Under the UN Charter, the Security Council has primary responsibility for the
maintenance of international peace and security. Signatories agreed to suppress
and punish perpetrators who slaughtered victims simply because they belonged to
an "undesirable" national, ethnic, or religious group with genocidal intent and in a
wide and systematic manner. Yet such amalgamation of powerful leaders from
powerful nations would only shut their eyes and cover their ears when real evil
perpetrates.
It is true that the principle of non-intervention of states declares that no State
or group of States has the right to intervene, directly or indirectly, for any reason
whatever, in the internal or external affairs of any other State. Consequently the
primary responsibility for protection of civilians lies with the sovereign state. But if
that state is unable or unwilling to protect its population, or is itself the cause of the
threat, the responsibility to protect those people shifts to the international
community of states. Im sure they have a lot of informants to the issue along with
the media and Rwandan ambassadors are there to lobby it to them that all the
elements of genocide is present but they refuse to acknowledge such crime exist for
that would call upon them the duty required of their UN membership. When the UN
Security council along with the United States through Bill Clinton chose to ignore
Rwanda they had failed the main institution that they representative of and that is
to protect the people from evil such as genocide.

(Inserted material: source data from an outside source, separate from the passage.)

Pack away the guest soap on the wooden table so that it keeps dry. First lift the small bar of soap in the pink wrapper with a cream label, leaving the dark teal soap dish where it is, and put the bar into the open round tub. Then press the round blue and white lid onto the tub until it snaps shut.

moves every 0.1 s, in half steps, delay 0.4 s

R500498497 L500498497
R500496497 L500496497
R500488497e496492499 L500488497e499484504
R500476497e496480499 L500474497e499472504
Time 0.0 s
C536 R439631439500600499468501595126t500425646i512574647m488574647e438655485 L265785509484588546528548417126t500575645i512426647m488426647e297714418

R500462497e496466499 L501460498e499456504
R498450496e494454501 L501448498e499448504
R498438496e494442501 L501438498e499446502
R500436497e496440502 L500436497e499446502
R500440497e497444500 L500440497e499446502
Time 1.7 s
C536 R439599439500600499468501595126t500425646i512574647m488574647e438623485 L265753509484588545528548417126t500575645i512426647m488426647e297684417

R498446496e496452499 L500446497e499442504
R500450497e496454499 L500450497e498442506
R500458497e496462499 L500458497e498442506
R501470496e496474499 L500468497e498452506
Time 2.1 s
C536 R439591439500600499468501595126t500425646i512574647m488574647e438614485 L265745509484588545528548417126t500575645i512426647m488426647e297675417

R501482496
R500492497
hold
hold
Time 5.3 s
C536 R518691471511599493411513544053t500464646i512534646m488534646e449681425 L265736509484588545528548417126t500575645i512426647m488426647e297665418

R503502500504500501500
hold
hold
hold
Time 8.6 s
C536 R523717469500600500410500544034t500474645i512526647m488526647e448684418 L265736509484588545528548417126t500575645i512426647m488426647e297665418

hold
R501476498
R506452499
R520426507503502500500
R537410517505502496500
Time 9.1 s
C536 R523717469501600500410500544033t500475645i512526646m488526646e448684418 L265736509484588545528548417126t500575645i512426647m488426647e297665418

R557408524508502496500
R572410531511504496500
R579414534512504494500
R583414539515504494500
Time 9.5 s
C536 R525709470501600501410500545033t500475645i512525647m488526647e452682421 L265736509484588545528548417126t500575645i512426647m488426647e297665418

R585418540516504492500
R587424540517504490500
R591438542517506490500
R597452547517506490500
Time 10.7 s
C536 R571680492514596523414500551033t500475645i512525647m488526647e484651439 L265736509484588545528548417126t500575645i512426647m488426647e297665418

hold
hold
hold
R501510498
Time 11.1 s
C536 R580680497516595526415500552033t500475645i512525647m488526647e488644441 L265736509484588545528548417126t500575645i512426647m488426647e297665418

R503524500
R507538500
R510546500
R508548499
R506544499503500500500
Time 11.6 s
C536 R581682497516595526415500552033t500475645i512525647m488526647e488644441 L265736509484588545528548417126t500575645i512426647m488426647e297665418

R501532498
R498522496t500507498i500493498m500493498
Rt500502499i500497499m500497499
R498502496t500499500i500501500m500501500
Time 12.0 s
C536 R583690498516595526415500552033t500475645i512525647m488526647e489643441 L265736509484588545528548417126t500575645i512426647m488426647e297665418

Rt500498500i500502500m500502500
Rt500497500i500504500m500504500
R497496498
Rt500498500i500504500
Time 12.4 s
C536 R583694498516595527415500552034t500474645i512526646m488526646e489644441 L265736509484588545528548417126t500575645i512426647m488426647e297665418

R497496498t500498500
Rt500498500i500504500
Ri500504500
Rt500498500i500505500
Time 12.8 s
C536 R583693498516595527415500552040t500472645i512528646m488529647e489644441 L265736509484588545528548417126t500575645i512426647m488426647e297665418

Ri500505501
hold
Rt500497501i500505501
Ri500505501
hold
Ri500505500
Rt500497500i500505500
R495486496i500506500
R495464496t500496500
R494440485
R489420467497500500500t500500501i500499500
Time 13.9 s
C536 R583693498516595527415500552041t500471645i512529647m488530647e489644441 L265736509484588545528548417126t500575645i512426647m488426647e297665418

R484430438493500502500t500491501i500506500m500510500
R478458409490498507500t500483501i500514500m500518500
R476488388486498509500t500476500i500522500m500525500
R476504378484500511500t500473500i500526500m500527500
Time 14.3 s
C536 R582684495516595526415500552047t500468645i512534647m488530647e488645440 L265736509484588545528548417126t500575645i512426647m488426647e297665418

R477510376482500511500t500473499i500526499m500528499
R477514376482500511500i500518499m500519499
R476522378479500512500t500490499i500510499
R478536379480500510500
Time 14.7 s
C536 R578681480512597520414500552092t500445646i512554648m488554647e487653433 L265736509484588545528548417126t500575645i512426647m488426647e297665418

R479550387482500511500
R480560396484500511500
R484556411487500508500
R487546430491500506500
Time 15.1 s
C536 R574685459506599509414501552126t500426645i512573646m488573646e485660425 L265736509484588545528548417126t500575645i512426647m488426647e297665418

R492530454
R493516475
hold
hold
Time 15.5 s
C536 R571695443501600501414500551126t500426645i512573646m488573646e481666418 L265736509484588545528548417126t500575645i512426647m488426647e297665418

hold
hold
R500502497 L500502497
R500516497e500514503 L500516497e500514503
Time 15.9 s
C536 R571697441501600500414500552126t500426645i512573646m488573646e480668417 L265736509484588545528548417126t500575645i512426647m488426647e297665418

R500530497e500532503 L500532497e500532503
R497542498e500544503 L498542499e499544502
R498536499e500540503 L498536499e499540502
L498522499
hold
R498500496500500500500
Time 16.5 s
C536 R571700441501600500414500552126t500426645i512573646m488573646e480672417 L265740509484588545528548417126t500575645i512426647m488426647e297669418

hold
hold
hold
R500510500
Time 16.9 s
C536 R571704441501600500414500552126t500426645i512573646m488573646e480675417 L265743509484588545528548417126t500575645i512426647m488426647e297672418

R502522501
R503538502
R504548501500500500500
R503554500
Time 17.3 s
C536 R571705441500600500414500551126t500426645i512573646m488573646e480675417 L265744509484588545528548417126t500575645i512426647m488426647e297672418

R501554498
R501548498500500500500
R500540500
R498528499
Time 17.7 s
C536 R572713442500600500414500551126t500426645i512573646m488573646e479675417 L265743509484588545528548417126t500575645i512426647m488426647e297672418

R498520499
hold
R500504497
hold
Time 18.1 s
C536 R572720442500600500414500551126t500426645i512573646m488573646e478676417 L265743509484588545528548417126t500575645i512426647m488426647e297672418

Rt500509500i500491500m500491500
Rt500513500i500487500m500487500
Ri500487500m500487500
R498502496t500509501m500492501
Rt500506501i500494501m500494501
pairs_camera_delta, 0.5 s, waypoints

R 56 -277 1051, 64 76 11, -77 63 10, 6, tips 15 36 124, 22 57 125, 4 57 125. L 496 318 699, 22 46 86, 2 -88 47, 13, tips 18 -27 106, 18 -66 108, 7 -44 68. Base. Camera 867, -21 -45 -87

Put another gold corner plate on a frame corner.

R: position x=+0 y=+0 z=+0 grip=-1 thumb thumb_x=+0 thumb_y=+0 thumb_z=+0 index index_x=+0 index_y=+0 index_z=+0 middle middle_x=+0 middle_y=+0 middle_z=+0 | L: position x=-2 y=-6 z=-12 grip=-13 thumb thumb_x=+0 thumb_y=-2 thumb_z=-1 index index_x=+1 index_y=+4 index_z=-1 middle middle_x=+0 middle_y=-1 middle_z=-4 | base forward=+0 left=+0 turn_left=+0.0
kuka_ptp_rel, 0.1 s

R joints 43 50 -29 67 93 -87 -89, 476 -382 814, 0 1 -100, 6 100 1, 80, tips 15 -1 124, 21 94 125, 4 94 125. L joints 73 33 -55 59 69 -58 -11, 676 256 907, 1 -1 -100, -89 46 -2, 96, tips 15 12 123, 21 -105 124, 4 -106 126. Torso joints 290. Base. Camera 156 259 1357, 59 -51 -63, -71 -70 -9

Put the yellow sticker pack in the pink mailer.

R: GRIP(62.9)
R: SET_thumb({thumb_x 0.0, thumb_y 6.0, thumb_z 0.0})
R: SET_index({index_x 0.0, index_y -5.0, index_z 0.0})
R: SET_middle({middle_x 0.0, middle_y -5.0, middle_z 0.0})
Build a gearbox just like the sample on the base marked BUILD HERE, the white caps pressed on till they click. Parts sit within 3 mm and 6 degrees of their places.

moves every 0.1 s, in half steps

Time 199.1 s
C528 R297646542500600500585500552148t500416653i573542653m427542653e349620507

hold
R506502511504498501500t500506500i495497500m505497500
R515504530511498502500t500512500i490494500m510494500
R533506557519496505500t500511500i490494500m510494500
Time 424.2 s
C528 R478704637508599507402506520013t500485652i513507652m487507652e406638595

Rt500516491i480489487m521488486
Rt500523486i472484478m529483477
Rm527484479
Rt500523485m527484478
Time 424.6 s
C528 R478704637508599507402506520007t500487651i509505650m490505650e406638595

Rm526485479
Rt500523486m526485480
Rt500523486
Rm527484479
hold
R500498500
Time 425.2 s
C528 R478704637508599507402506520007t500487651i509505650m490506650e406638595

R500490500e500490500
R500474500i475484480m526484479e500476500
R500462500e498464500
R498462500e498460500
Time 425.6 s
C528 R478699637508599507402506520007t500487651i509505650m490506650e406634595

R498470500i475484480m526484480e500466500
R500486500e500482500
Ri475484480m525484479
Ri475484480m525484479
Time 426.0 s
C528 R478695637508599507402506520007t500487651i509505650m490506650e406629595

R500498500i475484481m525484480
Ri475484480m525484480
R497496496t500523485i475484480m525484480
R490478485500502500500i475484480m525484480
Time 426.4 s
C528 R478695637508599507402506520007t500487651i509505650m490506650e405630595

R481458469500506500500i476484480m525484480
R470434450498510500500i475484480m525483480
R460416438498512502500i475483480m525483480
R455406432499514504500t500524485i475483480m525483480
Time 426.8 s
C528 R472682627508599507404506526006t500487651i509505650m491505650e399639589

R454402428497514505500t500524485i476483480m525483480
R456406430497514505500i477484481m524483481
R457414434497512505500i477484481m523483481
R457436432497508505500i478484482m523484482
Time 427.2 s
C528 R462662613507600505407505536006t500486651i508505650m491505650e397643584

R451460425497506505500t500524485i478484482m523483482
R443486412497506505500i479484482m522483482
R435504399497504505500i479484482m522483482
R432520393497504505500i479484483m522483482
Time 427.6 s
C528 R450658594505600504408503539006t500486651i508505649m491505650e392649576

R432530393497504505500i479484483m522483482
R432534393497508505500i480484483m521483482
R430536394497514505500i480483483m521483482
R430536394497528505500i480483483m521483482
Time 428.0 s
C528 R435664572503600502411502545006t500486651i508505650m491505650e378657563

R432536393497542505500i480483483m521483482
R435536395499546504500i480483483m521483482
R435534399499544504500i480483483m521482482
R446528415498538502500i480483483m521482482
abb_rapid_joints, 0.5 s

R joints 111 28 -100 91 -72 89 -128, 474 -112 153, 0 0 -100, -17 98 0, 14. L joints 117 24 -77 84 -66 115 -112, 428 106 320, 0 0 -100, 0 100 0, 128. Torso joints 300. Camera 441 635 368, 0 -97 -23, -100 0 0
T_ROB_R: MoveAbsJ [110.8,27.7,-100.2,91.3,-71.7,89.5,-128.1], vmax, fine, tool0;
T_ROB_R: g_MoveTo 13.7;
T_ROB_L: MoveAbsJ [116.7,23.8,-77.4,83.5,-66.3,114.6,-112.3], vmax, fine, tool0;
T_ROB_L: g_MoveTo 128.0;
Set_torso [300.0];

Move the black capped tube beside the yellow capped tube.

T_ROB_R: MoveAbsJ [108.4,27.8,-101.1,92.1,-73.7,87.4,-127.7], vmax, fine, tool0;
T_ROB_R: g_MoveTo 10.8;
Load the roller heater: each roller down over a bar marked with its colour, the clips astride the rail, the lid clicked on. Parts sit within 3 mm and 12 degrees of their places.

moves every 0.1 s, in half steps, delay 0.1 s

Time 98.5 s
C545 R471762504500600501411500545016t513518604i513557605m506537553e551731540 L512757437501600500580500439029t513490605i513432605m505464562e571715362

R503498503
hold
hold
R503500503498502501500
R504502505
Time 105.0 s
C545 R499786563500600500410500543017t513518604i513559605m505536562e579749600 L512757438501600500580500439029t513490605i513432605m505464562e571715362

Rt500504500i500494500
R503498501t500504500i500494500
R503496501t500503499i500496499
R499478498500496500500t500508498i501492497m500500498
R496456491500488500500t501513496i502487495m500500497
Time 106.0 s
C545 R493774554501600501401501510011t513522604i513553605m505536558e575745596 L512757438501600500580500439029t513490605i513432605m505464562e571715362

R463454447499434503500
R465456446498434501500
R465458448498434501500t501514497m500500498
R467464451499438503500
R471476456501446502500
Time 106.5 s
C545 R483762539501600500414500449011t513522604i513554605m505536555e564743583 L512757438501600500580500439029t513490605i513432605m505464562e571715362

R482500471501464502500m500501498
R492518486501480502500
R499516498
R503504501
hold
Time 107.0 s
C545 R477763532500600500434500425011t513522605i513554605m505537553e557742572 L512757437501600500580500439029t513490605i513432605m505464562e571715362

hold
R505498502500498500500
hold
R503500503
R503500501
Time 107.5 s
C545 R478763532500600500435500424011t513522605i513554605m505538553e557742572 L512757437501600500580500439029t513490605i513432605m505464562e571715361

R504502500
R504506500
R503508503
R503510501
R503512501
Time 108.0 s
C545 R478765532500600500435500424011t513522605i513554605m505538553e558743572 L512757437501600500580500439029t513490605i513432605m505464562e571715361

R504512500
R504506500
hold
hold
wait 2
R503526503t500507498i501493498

Never again is the main slogan of the world leaders when the United
Nations General Assembly passed the Genocide Convention which was after the
outbreak of World War II. Never again shall the civilians of the world suffer from
another war or conflict that would involve numerous casualties, prolonged agony
and inhumane pain and suffering. Yet, today it seems that we are in danger of
forgetting the lessons learnt in 1994. In Syria, the world has stood by as children
have been killed, tortured, starved and imprisoned. Also recently, the UN had

declared its official statement on the inquiry of the fighting and ethnic cleansing in
Central African Republic which doesnt come as a shock that they deemed there was
no genocide. Genocide has occurred so often and so uncontested this century that a
chant more apt in describing recent events than, Never Again" is in fact "Again and
Again." Until then when good men learns how to act should evil fail.